今こそ、店舗大改革!

2014/12/23(火)22:00
関西地方で70店余りを展開する「がんこ寿司」。本格的な和食をリーズナブルな値段で味わえると人気の店だ。がんこ寿司がこれから本腰を入れようとしているのが、7店舗しかない関東での店舗拡大。関西では新規オープンした店でも客が入る。しかし、知名度の低い東京では、サービスが悪ければすぐに客が離れてしまう。そこで、サービスを向上するスピードを上げようと、がんこ寿司はある試みを始めた。今年10月に東新宿にオープンした「がんこ・新宿山野愛子邸」。仕事を始める店のスタッフたちに着けられたのは、GPS装置。店内各所に設置したセンサーによって、スタッフ一人ひとりの動きを計測し、データ化するというのだ。その結果、「接客係が客室よりも廊下やバックヤードにいる時間が長い」ことなどがわかった。
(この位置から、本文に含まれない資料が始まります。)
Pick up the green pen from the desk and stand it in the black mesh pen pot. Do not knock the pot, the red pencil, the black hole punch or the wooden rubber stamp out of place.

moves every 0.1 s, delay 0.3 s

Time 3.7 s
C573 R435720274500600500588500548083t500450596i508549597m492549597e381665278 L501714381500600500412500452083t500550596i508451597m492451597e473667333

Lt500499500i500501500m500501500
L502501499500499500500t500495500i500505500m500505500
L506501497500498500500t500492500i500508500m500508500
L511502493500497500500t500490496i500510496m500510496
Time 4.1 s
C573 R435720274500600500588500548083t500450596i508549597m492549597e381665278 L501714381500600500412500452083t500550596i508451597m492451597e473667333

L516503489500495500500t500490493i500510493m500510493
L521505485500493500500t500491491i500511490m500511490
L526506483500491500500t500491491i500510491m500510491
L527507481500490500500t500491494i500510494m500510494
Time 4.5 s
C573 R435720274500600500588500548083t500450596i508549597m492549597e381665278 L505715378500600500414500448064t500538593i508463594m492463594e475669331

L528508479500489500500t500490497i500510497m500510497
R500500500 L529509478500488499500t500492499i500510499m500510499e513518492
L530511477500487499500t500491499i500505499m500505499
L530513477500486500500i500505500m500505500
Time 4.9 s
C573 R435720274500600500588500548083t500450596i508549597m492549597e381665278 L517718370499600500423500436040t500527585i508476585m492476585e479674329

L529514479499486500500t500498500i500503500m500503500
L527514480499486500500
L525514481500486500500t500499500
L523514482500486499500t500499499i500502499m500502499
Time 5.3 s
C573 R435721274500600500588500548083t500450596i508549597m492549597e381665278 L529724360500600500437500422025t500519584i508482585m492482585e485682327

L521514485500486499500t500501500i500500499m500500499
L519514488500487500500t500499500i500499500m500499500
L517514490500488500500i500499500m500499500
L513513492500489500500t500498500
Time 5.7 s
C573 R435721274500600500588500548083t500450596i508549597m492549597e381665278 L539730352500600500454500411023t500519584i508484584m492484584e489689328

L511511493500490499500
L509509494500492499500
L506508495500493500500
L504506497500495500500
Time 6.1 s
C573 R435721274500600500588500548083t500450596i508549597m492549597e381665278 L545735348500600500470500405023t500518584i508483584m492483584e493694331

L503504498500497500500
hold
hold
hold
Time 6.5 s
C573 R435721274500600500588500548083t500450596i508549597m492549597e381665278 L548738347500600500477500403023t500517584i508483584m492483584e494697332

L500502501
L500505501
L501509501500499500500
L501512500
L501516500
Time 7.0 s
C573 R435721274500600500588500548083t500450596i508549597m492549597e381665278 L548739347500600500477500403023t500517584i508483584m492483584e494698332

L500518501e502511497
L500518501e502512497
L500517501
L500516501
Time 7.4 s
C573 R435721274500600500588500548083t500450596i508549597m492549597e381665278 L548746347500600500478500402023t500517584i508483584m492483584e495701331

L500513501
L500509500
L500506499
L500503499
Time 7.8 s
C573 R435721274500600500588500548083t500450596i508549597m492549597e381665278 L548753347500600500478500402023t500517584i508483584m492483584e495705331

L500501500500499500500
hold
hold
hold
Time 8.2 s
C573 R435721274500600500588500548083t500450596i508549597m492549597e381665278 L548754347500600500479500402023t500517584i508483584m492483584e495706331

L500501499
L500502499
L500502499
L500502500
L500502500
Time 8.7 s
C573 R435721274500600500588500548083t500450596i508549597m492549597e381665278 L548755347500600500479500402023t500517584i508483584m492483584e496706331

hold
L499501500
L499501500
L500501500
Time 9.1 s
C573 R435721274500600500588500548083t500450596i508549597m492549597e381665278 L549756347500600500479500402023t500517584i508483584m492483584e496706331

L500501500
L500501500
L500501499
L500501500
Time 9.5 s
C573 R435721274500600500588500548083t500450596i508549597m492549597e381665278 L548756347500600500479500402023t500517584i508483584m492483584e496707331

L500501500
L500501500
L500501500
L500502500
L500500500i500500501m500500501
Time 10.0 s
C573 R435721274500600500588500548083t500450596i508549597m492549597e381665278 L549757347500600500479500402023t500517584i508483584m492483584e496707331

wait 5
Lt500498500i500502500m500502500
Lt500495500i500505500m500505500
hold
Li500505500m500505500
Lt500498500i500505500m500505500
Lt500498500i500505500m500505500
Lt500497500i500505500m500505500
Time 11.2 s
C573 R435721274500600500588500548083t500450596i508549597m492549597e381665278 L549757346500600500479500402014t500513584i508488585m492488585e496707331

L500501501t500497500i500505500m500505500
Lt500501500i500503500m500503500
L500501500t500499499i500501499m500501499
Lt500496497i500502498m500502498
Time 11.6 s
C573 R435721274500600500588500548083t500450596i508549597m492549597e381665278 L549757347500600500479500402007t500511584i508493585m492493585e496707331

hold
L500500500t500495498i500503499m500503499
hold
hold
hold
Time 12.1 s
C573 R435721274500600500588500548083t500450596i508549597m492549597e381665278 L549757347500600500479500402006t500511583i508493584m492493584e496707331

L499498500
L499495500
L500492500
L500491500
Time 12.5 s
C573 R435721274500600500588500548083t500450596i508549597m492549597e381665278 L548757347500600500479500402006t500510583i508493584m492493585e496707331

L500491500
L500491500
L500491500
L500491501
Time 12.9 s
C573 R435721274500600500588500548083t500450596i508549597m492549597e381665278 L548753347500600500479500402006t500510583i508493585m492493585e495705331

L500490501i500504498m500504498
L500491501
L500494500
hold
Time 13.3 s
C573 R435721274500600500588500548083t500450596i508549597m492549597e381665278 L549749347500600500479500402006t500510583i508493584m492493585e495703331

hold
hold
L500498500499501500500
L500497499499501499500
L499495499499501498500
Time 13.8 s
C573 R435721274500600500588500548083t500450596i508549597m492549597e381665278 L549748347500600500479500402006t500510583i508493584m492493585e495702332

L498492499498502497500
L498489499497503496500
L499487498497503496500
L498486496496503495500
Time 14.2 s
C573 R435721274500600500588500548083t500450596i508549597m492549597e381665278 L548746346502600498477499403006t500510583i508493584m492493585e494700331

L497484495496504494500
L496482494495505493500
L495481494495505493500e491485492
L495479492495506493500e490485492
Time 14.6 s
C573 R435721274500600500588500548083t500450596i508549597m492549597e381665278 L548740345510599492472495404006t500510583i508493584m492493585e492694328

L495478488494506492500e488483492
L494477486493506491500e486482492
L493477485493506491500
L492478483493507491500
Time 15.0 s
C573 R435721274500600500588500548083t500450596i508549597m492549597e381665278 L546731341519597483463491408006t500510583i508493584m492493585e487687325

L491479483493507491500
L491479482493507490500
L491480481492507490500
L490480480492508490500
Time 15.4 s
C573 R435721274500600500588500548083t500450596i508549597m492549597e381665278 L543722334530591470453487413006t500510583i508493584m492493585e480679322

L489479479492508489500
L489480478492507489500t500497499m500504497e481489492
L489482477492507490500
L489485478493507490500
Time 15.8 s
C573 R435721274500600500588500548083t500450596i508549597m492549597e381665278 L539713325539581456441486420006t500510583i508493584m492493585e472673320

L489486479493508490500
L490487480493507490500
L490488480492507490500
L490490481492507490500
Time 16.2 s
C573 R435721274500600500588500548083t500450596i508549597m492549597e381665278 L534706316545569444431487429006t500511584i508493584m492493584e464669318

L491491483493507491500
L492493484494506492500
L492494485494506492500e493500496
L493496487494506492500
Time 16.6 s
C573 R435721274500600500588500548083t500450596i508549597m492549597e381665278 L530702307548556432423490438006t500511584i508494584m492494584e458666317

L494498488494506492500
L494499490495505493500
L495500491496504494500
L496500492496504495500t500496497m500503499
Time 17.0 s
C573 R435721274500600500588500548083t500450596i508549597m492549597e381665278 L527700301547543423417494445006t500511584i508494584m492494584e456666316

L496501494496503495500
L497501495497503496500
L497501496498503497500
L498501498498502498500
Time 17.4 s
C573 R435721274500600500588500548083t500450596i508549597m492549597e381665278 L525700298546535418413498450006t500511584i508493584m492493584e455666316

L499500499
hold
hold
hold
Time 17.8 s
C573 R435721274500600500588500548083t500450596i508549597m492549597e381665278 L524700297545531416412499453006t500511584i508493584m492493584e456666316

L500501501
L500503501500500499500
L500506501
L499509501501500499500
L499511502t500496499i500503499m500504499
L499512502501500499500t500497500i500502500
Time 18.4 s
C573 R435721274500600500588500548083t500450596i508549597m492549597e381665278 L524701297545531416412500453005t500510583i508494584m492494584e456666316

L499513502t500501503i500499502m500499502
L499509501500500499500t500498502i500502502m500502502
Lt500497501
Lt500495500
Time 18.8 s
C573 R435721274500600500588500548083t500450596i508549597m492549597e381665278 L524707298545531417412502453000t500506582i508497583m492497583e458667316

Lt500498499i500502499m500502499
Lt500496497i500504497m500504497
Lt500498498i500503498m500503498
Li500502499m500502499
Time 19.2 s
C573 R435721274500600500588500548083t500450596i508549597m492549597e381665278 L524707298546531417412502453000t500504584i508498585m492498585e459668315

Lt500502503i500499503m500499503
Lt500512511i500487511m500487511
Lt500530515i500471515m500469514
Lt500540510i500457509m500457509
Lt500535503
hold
動きのデータ化によって、サービスをどう変えていくのか?今年10月3日にオープンした、ユニクロ吉祥寺店。実はこの店、ユニクロの新戦略の実験店だという。その戦略とは「地域密着」。店の2階には、吉祥寺の様々な商店を紹介するパネルが設けられているほか、商品の並べ方や提案するコーディネートも、吉祥寺の客層に合うよう工夫している。また、地元の商店会に加入し、ユニクロの店舗スタッフが地域の祭りやイベントにも参加するなど、これまでのユニクロにはなかった取り組みを進めている。実はこの「地域密着」は、今年1月、ユニクロを展開するファーストリテイリングの柳井正会長兼社長が打ち出した戦略だ。これまで、ユニクロは本部が決めた方針をもとに、各店舗が基本的に同じように店舗をつくり、同じ商品やサービスを提供してきた。ところが、店舗数が増えた結果、消費者からは「画一的で無個性」と受け取られるようにもなってきた。新規に出店する店がある一方で閉鎖する店も多く、日本国内の店舗数はここ数年、頭打ちとなっている。この状況を打破するために打ち出した「地域密着」戦略。果たして、マニュアルから脱して、個性的な店をつくることができるのか?